Column, Movie Diary

Pushing through the pain

By Dom Cioffi

In a couple weeks, I will drive to Jacksonville, Florida, where I’ll meet with my oncologist at the Mayo Clinic. I have been visiting this world-renowned hospital for the past five years, ever since being diagnosed with Stage 4 cancer in 2016.

If this appointment goes well (fingers crossed), they will transfer me from the category of “Cancer Free” (where I have resided for the past four years) to the category of “Cured.”

Hearing the word “cured” in association with the word “cancer” seems improbable, but the fact is that more people are surviving cancer than ever before thanks to new treatments and better care. Cancer used to be a death sentence; that’s not always the case anymore.

I don’t want to get ahead of myself, but I feel very fortunate given where I was just a few short years ago. And my heart breaks whenever I hear that someone has lost their own battle, knowing how hard it is to fight that fight.

I don’t know whether it’s just the passing of time or the brain’s way of dealing with immense pain and incessant stress, but I’ve forgotten much of what happened to me. What I do remember seems like a bad dream. And to be honest, that’s probably a good thing, since the cancer treatment I had was particularly painful to go through.

I do, however, remember snippets of events. Some of them were poignant moments, like ringing the bell at the hospital to signify the end of my treatments. But others were just random experiences that stood out in an otherwise foggy existence. One of those occurred in the men’s locker room at the hospital.

The Mayo Clinic is one of the preeminent hospitals in the world, so it’s not surprising that they have the treatment of cancer down to a science. This was most noticeable in the preciseness of their scheduling. I was at that hospital for either appointments, testing, or treatments nearly every day for three months and they were never late — not once.

I would arrive, check in, sit in the waiting room, and within five minutes, I was being ushered into the aforementioned locker room to start the process.

Once in the locker room, I would have to disrobe, put on a hospital gown, and then apply a special ointment to my neck and shoulders to combat the radiation burns inherent in my particular treatment. I would then wait for the nurse to arrive to take me in.

It was in the locker room where I would see other men who were going through the same process. What struck me at the beginning was how young I was compared to the other patients, most of whom were in their 60s and 70s.

Most of the time, the locker room was quiet as we all went through our pre- or post-treatment routines. Occasionally someone would offer a word of encouragement or a funny remark to break the tension, but mostly it was just quiet.

One day early on in my treatments, when I was still getting used to the process, an elderly man came back into the locker room after having his treatment. He did not look good. He was pale and hunched over and moving gingerly as he passed by me.

I could sense his discomfort, so something inside told me to offer him a kind gesture. I think, deep down, I was also hoping for confirmation that he was okay since I was likely heading toward his condition in the coming months.

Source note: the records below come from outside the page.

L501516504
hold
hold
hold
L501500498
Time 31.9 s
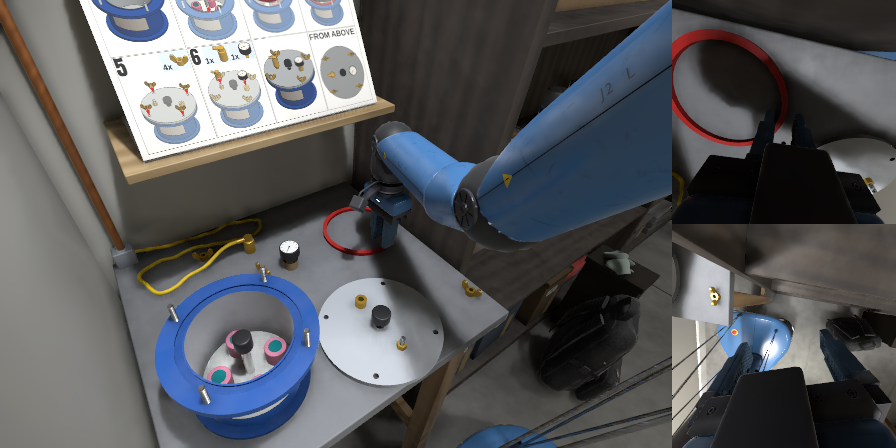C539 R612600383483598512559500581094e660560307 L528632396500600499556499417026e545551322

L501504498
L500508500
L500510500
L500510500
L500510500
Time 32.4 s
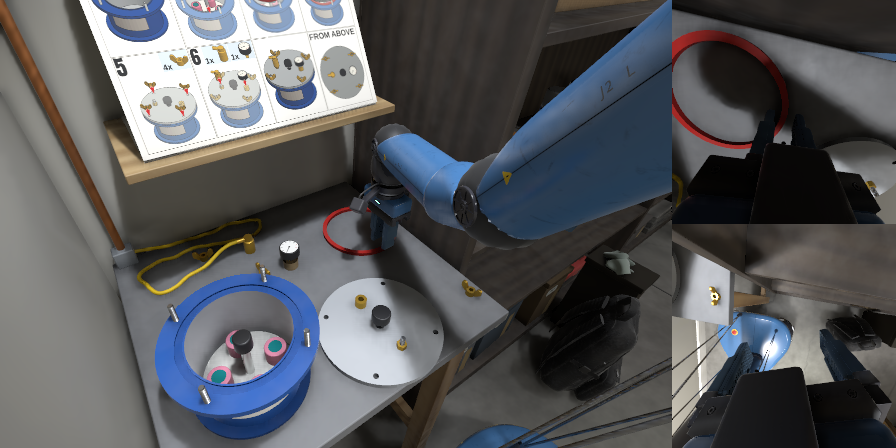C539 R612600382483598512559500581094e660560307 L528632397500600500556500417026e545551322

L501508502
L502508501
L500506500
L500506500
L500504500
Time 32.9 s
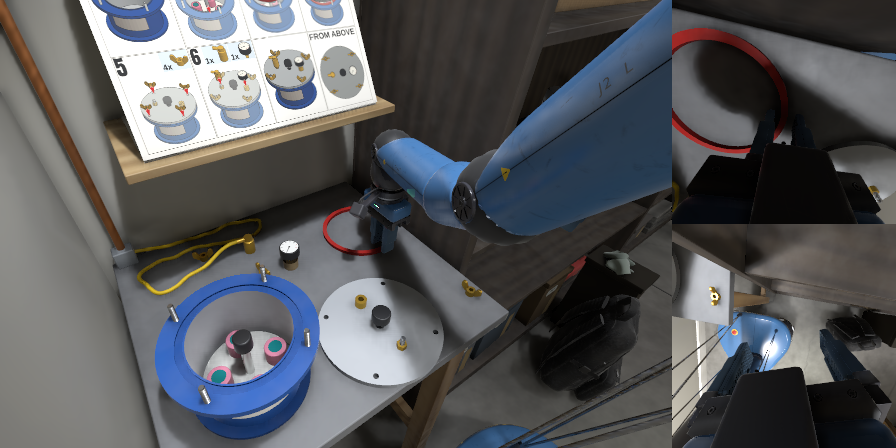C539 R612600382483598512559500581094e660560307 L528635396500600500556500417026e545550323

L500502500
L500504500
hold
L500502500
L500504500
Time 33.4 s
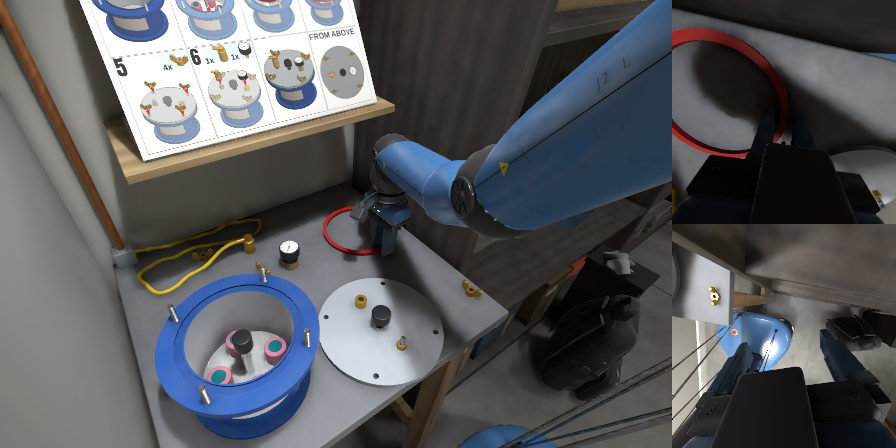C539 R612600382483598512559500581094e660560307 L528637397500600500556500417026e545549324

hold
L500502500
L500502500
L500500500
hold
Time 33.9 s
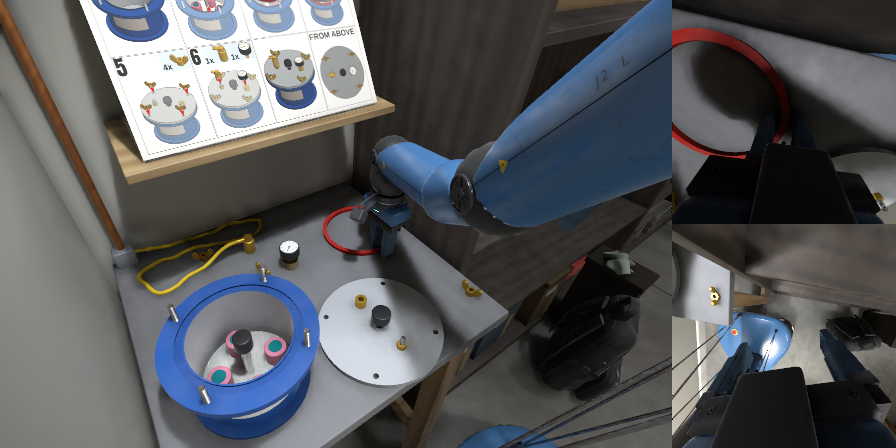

When he happened to glance over at me, I said in the kindest voice I could muster, “Hang in there.”

He stopped and turned toward me, then reached up and touched his throat before stating in a nearly inaudible voice, “It’s better than dying.”

That’s when I realized he had tracheostomy.

A tracheostomy is when a surgeon cuts a small hole in your throat to aid in breathing. While it makes that activity easier, it generally makes talking next to impossible. My heart broke when I saw that… and then I got really scared that my future would involve the same outcome.

“Val” – Click here to see the movie trailer

Luckily, I avoided that fate, but that moment has forever been etched in my mind.

I was reminded of that man and moment as I watched this week’s feature, “Val,” a documentary about the life and career of actor Val Kilmer. Kilmer also battled a cancer that left him with a tracheostomy and the inability to talk coherently — a cruel punishment for a man who made his living with his voice.

This documentary is creative, touching, and painful all in one package. If you ever admired this actor and his work, take a look into the events that shaped him and continue to shape him. It’s a worthy testament to a man who has given everything for his art.

A courageous “B+” for “Val,” available for streaming on Amazon Prime.